Many clinical studies have confirmed that HTG exacerbates the severity and prognosis of AP,3 but the effect of HTG on pancreatic regeneration in patients is still unknown. Here, we conducted a 1-year follow-up study (online supplementary figure 7, supplementary table 1) to investigate the influence of serum triglyceride (TG) levels on pancreatic recovery in patients with severe AP. Obtaining pancreas samples from patients with AP is difficult. Given that the exocrine function of the pancreas is injured after AP resulting in gradual recovery,4 faecal elastase-1 (FE-1), a hallmark of pancreatic exocrine function, was measured to indirectly evaluate pancreas regeneration.5 We found that FE-1 levels decreased with an increase in serum TG levels (P trend <0.001; figure 1D).

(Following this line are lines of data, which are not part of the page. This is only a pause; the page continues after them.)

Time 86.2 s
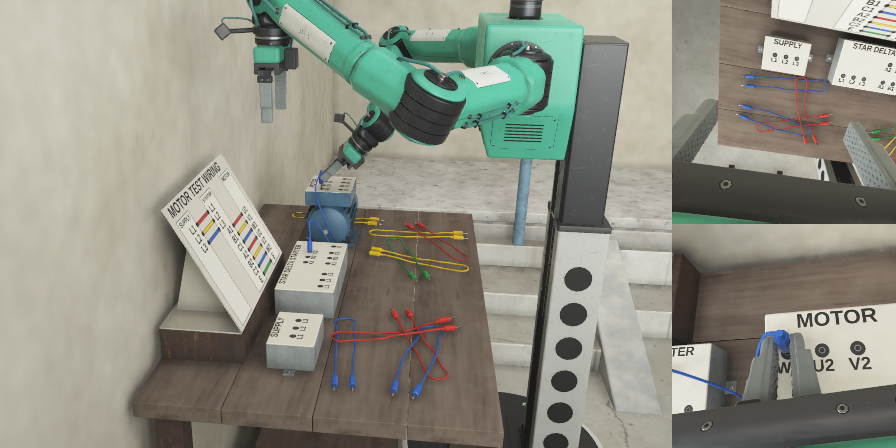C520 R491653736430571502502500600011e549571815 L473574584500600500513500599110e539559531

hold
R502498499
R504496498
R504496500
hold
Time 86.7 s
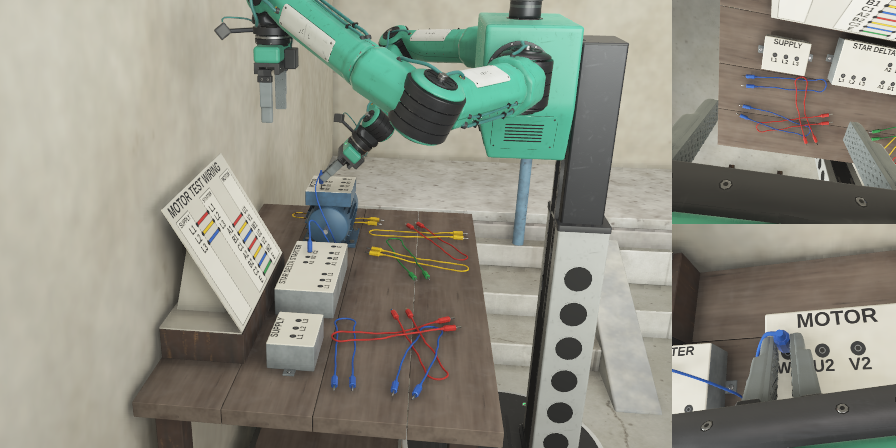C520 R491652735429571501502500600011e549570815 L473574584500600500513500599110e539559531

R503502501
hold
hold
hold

We further investigated whether the observed results are reversible by treating HTG with TG-lowering agents after the onset of AP. Fenofibrate, the most common agent used clinically for decades, was repeatedly administered 6 hours after the initial injection of caerulein (figure 2A). Compared with 100 mg/kg/day and 100 mg/kg/twice daily of fenofibrate, 100 mg/kg/three times a day fenofibrate significantly lowered serum TG levels in the HTG-AP mice in 3 days (figure 2B, online supplementary figure 8). Histopathological examination showed no difference in pancreatic morphology between the HTG-AP and fenofibrate-treated groups at 1 day and 3 days, indicating that fenofibrate had no effect on the severity of early-stage AP (figure 2C,D). Progressively, compared with the control group, the 100 mg/kg/three times a day fenofibrate-treated HTG group had reduced necrosis and enhanced expansion of acinar cells at 5 days, while the other two dosages had no comparable effect (figure 2C,D, online supplementary figure 8A,C). In addition, this improvement was not observed in the NTG mice (online supplementary figures 9–10).

Figure 2

Fenofibrate promotes pancreatic recovery in HTG mice after caerulein-induced AP. HTG was induced using 0.5 g/kg P407 in the P407-AP group. (A) Timetable of fenofibrate administration (100 mg/kg/three times a day by gavage 6 hours after the initial injection of caerulein). (B) Serum TG and TC levels of HTG mice at different time points after AP induction (n=10 per group). (C) Quantification of the necrotic area as a percentage of the total pancreatic sections after AP induction (n=10 per group). (D) Representative histological changes in the pancreas. Scale bar: 50 µm. *P<0.05, **P<0.01, ***P<0.001 vs control group; #P<0.05, ##P<0.01 vs prior time points. AP, acute pancreatitis; GPIHBP1, glycosylphosphatidylinositol-anchored high-density lipoprotein-binding protein1; HTG, hypertriglyceridaemia; P407, poloxamer 407; TC, total cholesterol; TG, triglyceride.

In conclusion, we demonstrate that HTG is a risk factor for a delay in AP regeneration, which can be reversed by intensive fenofibrate administration after the onset of AP. Whether TG-lowering therapy is necessary after AP is controversial.6 Our present results may provide a new perspective for clinical practice.